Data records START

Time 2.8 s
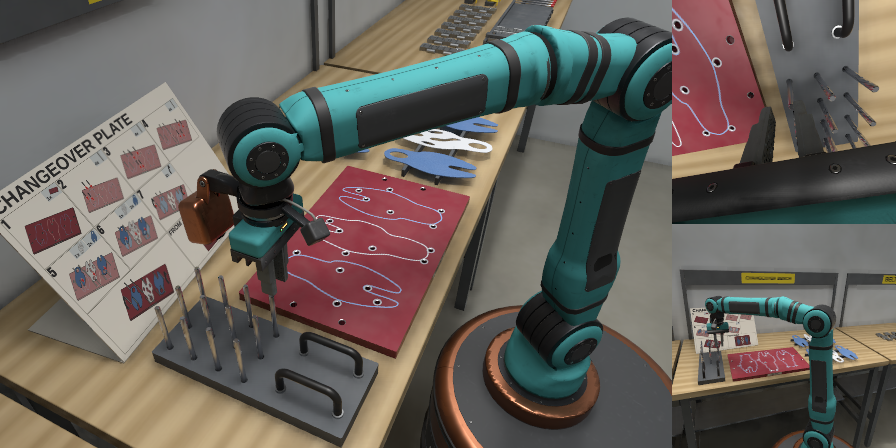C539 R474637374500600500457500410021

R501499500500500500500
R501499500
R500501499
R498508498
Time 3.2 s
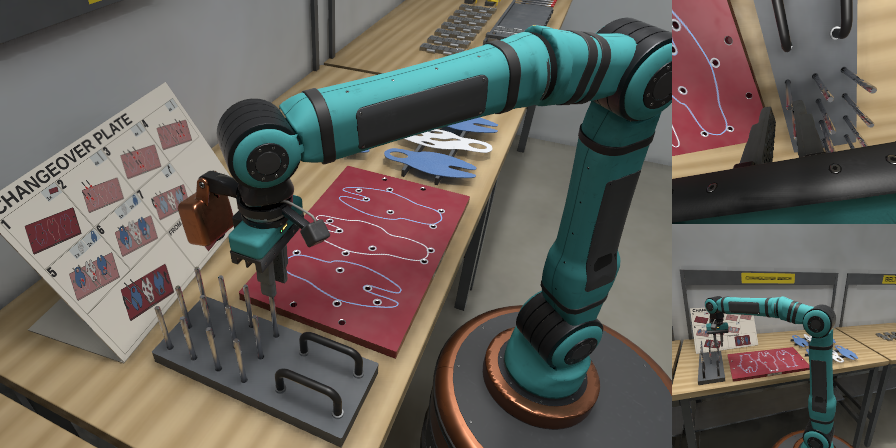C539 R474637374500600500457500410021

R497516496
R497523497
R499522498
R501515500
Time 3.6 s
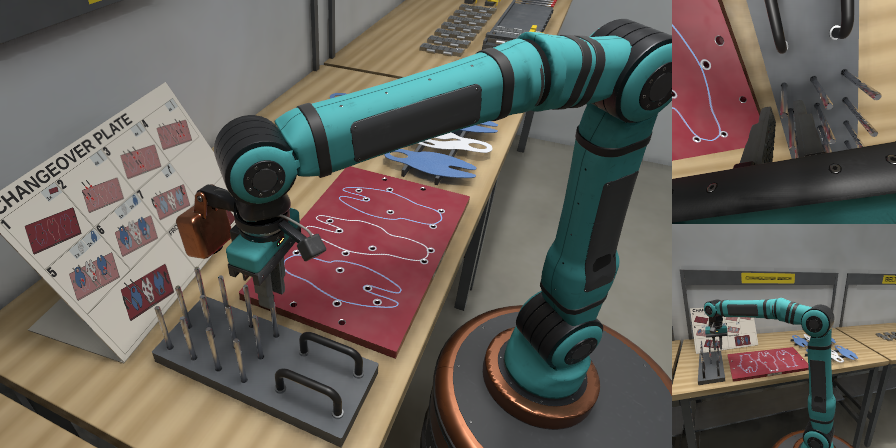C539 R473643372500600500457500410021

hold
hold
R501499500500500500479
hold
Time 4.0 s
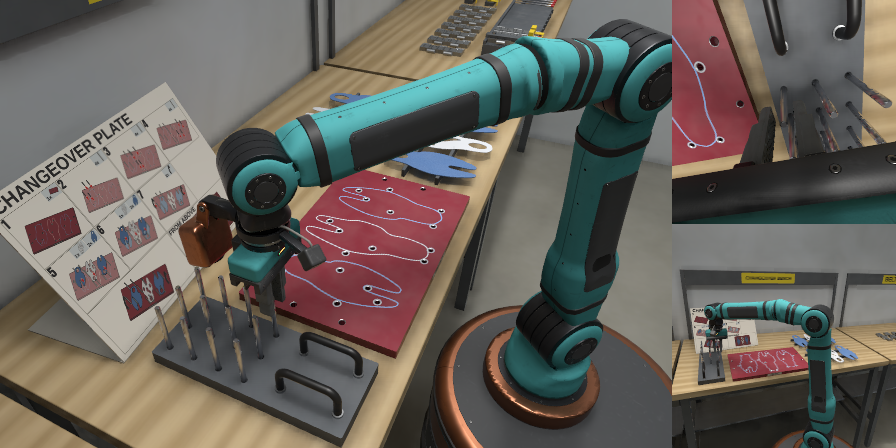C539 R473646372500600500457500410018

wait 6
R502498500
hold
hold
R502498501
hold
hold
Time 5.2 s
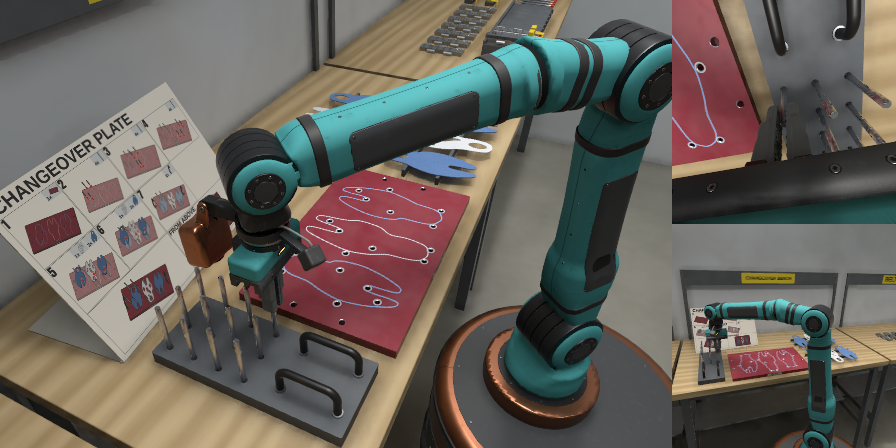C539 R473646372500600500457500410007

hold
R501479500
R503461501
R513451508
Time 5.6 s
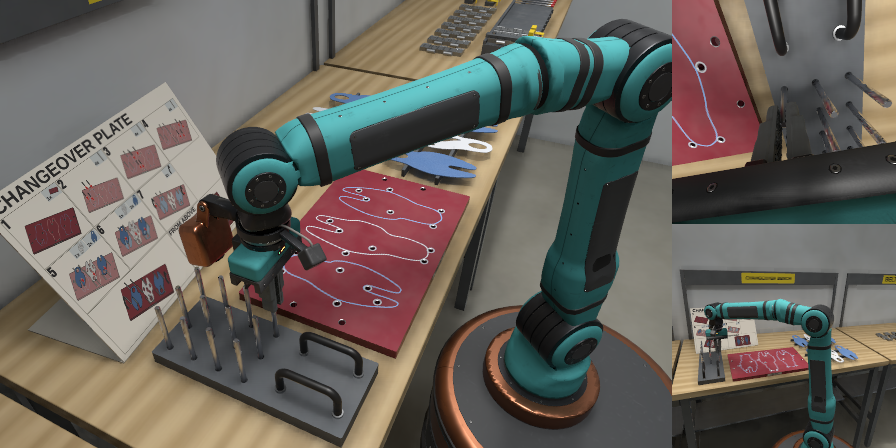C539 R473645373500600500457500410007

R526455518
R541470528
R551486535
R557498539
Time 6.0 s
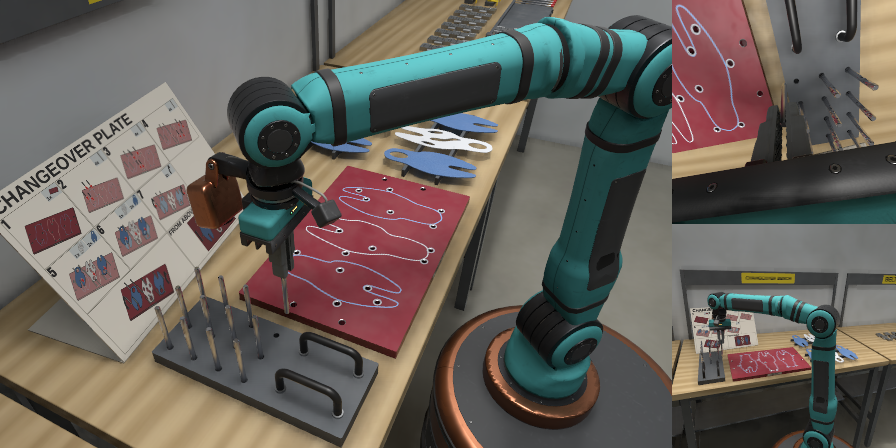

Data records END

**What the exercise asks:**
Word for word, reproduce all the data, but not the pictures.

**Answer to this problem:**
Time 2.8 s
C539 R474637374500600500457500410021

R501499500500500500500
R501499500
R500501499
R498508498
Time 3.2 s
C539 R474637374500600500457500410021

R497516496
R497523497
R499522498
R501515500
Time 3.6 s
C539 R473643372500600500457500410021

hold
hold
R501499500500500500479
hold
Time 4.0 s
C539 R473646372500600500457500410018

wait 6
R502498500
hold
hold
R502498501
hold
hold
Time 5.2 s
C539 R473646372500600500457500410007

hold
R501479500
R503461501
R513451508
Time 5.6 s
C539 R473645373500600500457500410007

R526455518
R541470528
R551486535
R557498539
Time 6.0 s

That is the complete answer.